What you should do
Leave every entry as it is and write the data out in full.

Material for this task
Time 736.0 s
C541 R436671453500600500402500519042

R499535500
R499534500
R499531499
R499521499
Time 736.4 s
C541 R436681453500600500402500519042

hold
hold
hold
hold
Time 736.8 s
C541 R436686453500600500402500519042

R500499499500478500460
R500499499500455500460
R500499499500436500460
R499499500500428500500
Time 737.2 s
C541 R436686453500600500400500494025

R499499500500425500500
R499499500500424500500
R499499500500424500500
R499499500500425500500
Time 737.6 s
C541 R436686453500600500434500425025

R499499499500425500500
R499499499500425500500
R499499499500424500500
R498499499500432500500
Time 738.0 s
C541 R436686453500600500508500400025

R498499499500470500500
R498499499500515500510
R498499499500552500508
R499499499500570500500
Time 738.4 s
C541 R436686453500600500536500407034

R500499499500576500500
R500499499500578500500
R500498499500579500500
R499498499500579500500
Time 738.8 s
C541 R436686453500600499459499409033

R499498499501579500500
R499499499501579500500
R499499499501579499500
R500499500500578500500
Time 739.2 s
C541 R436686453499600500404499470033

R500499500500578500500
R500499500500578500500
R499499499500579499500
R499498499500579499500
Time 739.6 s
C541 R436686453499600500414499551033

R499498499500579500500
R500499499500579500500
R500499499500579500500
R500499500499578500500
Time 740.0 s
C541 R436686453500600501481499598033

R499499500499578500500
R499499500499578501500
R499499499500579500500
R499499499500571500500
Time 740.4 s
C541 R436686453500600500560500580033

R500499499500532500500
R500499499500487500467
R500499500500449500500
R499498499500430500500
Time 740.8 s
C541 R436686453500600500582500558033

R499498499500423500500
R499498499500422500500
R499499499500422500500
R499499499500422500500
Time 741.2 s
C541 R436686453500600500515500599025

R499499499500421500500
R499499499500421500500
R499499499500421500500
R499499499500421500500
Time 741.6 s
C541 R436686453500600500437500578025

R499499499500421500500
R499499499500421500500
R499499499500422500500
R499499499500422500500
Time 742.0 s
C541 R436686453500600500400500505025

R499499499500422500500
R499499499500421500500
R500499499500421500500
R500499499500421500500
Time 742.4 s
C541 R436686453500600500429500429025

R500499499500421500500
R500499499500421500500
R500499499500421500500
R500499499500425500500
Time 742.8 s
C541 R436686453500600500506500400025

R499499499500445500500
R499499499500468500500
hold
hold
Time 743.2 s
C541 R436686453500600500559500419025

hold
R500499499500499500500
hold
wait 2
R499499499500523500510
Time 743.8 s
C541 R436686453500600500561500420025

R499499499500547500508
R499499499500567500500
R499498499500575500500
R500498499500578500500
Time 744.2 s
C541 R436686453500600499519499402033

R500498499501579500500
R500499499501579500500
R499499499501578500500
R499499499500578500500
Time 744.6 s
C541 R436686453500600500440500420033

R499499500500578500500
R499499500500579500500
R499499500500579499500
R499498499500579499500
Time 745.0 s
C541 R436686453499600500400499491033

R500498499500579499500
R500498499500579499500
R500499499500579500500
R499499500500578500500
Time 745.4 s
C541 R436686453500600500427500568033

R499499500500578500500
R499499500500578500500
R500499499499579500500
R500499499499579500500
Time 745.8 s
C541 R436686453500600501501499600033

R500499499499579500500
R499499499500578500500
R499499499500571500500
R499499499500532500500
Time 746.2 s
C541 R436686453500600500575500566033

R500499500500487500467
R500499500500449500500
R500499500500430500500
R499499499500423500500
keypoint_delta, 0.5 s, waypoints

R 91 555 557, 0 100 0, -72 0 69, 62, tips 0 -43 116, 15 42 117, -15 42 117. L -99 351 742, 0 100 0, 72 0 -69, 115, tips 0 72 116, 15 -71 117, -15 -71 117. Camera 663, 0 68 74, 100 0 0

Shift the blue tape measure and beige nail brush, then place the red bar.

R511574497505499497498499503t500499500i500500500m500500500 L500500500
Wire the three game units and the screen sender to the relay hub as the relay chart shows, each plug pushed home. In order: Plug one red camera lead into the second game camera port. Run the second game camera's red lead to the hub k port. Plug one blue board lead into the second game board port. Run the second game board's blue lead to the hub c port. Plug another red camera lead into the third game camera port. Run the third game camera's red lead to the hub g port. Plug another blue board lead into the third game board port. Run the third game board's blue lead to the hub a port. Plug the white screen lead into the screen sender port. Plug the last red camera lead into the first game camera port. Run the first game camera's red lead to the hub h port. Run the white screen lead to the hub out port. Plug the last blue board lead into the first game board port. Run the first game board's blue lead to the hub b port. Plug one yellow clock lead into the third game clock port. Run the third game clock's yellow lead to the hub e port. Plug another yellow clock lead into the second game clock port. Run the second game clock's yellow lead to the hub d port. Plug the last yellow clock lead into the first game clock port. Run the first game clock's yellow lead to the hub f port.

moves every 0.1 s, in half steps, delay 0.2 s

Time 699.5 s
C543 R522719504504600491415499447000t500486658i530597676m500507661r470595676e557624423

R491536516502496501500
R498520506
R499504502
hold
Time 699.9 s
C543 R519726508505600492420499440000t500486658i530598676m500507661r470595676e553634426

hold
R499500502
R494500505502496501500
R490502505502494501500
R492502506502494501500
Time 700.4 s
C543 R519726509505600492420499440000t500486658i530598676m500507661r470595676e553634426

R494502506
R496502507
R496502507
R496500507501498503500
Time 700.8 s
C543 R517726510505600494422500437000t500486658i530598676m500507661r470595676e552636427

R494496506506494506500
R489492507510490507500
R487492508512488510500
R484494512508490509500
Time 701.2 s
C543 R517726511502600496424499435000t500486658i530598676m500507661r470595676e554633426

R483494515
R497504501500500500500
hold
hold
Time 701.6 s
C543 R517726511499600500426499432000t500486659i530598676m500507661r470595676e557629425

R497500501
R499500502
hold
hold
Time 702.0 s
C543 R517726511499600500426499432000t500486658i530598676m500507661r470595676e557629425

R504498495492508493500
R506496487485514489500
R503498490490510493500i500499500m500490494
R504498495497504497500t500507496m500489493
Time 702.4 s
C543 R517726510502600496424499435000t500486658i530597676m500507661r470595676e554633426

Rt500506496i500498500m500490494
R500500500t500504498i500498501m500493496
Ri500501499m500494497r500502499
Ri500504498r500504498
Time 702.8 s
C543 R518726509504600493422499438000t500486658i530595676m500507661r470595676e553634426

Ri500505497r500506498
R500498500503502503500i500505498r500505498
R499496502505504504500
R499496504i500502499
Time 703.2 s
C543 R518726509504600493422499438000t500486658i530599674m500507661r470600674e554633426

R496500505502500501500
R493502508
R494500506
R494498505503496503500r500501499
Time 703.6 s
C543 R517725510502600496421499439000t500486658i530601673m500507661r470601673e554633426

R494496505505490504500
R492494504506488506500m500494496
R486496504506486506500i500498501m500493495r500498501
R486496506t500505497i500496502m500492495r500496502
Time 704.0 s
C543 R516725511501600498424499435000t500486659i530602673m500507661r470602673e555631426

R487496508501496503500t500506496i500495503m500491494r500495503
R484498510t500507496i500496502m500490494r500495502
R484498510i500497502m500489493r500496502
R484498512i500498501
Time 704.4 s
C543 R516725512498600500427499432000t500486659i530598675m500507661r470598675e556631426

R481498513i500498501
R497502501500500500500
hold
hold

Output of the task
Time 736.0 s
C541 R436671453500600500402500519042

R499535500
R499534500
R499531499
R499521499
Time 736.4 s
C541 R436681453500600500402500519042

hold
hold
hold
hold
Time 736.8 s
C541 R436686453500600500402500519042

R500499499500478500460
R500499499500455500460
R500499499500436500460
R499499500500428500500
Time 737.2 s
C541 R436686453500600500400500494025

R499499500500425500500
R499499500500424500500
R499499500500424500500
R499499500500425500500
Time 737.6 s
C541 R436686453500600500434500425025

R499499499500425500500
R499499499500425500500
R499499499500424500500
R498499499500432500500
Time 738.0 s
C541 R436686453500600500508500400025

R498499499500470500500
R498499499500515500510
R498499499500552500508
R499499499500570500500
Time 738.4 s
C541 R436686453500600500536500407034

R500499499500576500500
R500499499500578500500
R500498499500579500500
R499498499500579500500
Time 738.8 s
C541 R436686453500600499459499409033

R499498499501579500500
R499499499501579500500
R499499499501579499500
R500499500500578500500
Time 739.2 s
C541 R436686453499600500404499470033

R500499500500578500500
R500499500500578500500
R499499499500579499500
R499498499500579499500
Time 739.6 s
C541 R436686453499600500414499551033

R499498499500579500500
R500499499500579500500
R500499499500579500500
R500499500499578500500
Time 740.0 s
C541 R436686453500600501481499598033

R499499500499578500500
R499499500499578501500
R499499499500579500500
R499499499500571500500
Time 740.4 s
C541 R436686453500600500560500580033

R500499499500532500500
R500499499500487500467
R500499500500449500500
R499498499500430500500
Time 740.8 s
C541 R436686453500600500582500558033

R499498499500423500500
R499498499500422500500
R499499499500422500500
R499499499500422500500
Time 741.2 s
C541 R436686453500600500515500599025

R499499499500421500500
R499499499500421500500
R499499499500421500500
R499499499500421500500
Time 741.6 s
C541 R436686453500600500437500578025

R499499499500421500500
R499499499500421500500
R499499499500422500500
R499499499500422500500
Time 742.0 s
C541 R436686453500600500400500505025

R499499499500422500500
R499499499500421500500
R500499499500421500500
R500499499500421500500
Time 742.4 s
C541 R436686453500600500429500429025

R500499499500421500500
R500499499500421500500
R500499499500421500500
R500499499500425500500
Time 742.8 s
C541 R436686453500600500506500400025

R499499499500445500500
R499499499500468500500
hold
hold
Time 743.2 s
C541 R436686453500600500559500419025

hold
R500499499500499500500
hold
wait 2
R499499499500523500510
Time 743.8 s
C541 R436686453500600500561500420025

R499499499500547500508
R499499499500567500500
R499498499500575500500
R500498499500578500500
Time 744.2 s
C541 R436686453500600499519499402033

R500498499501579500500
R500499499501579500500
R499499499501578500500
R499499499500578500500
Time 744.6 s
C541 R436686453500600500440500420033

R499499500500578500500
R499499500500579500500
R499499500500579499500
R499498499500579499500
Time 745.0 s
C541 R436686453499600500400499491033

R500498499500579499500
R500498499500579499500
R500499499500579500500
R499499500500578500500
Time 745.4 s
C541 R436686453500600500427500568033

R499499500500578500500
R499499500500578500500
R500499499499579500500
R500499499499579500500
Time 745.8 s
C541 R436686453500600501501499600033

R500499499499579500500
R499499499500578500500
R499499499500571500500
R499499499500532500500
Time 746.2 s
C541 R436686453500600500575500566033

R500499500500487500467
R500499500500449500500
R500499500500430500500
R499499499500423500500
keypoint_delta, 0.5 s, waypoints

R 91 555 557, 0 100 0, -72 0 69, 62, tips 0 -43 116, 15 42 117, -15 42 117. L -99 351 742, 0 100 0, 72 0 -69, 115, tips 0 72 116, 15 -71 117, -15 -71 117. Camera 663, 0 68 74, 100 0 0

Shift the blue tape measure and beige nail brush, then place the red bar.

R511574497505499497498499503t500499500i500500500m500500500 L500500500
Wire the three game units and the screen sender to the relay hub as the relay chart shows, each plug pushed home. In order: Plug one red camera lead into the second game camera port. Run the second game camera's red lead to the hub k port. Plug one blue board lead into the second game board port. Run the second game board's blue lead to the hub c port. Plug another red camera lead into the third game camera port. Run the third game camera's red lead to the hub g port. Plug another blue board lead into the third game board port. Run the third game board's blue lead to the hub a port. Plug the white screen lead into the screen sender port. Plug the last red camera lead into the first game camera port. Run the first game camera's red lead to the hub h port. Run the white screen lead to the hub out port. Plug the last blue board lead into the first game board port. Run the first game board's blue lead to the hub b port. Plug one yellow clock lead into the third game clock port. Run the third game clock's yellow lead to the hub e port. Plug another yellow clock lead into the second game clock port. Run the second game clock's yellow lead to the hub d port. Plug the last yellow clock lead into the first game clock port. Run the first game clock's yellow lead to the hub f port.

moves every 0.1 s, in half steps, delay 0.2 s

Time 699.5 s
C543 R522719504504600491415499447000t500486658i530597676m500507661r470595676e557624423

R491536516502496501500
R498520506
R499504502
hold
Time 699.9 s
C543 R519726508505600492420499440000t500486658i530598676m500507661r470595676e553634426

hold
R499500502
R494500505502496501500
R490502505502494501500
R492502506502494501500
Time 700.4 s
C543 R519726509505600492420499440000t500486658i530598676m500507661r470595676e553634426

R494502506
R496502507
R496502507
R496500507501498503500
Time 700.8 s
C543 R517726510505600494422500437000t500486658i530598676m500507661r470595676e552636427

R494496506506494506500
R489492507510490507500
R487492508512488510500
R484494512508490509500
Time 701.2 s
C543 R517726511502600496424499435000t500486658i530598676m500507661r470595676e554633426

R483494515
R497504501500500500500
hold
hold
Time 701.6 s
C543 R517726511499600500426499432000t500486659i530598676m500507661r470595676e557629425

R497500501
R499500502
hold
hold
Time 702.0 s
C543 R517726511499600500426499432000t500486658i530598676m500507661r470595676e557629425

R504498495492508493500
R506496487485514489500
R503498490490510493500i500499500m500490494
R504498495497504497500t500507496m500489493
Time 702.4 s
C543 R517726510502600496424499435000t500486658i530597676m500507661r470595676e554633426

Rt500506496i500498500m500490494
R500500500t500504498i500498501m500493496
Ri500501499m500494497r500502499
Ri500504498r500504498
Time 702.8 s
C543 R518726509504600493422499438000t500486658i530595676m500507661r470595676e553634426

Ri500505497r500506498
R500498500503502503500i500505498r500505498
R499496502505504504500
R499496504i500502499
Time 703.2 s
C543 R518726509504600493422499438000t500486658i530599674m500507661r470600674e554633426

R496500505502500501500
R493502508
R494500506
R494498505503496503500r500501499
Time 703.6 s
C543 R517725510502600496421499439000t500486658i530601673m500507661r470601673e554633426

R494496505505490504500
R492494504506488506500m500494496
R486496504506486506500i500498501m500493495r500498501
R486496506t500505497i500496502m500492495r500496502
Time 704.0 s
C543 R516725511501600498424499435000t500486659i530602673m500507661r470602673e555631426

R487496508501496503500t500506496i500495503m500491494r500495503
R484498510t500507496i500496502m500490494r500495502
R484498510i500497502m500489493r500496502
R484498512i500498501
Time 704.4 s
C543 R516725512498600500427499432000t500486659i530598675m500507661r470598675e556631426

R481498513i500498501
R497502501500500500500
hold
hold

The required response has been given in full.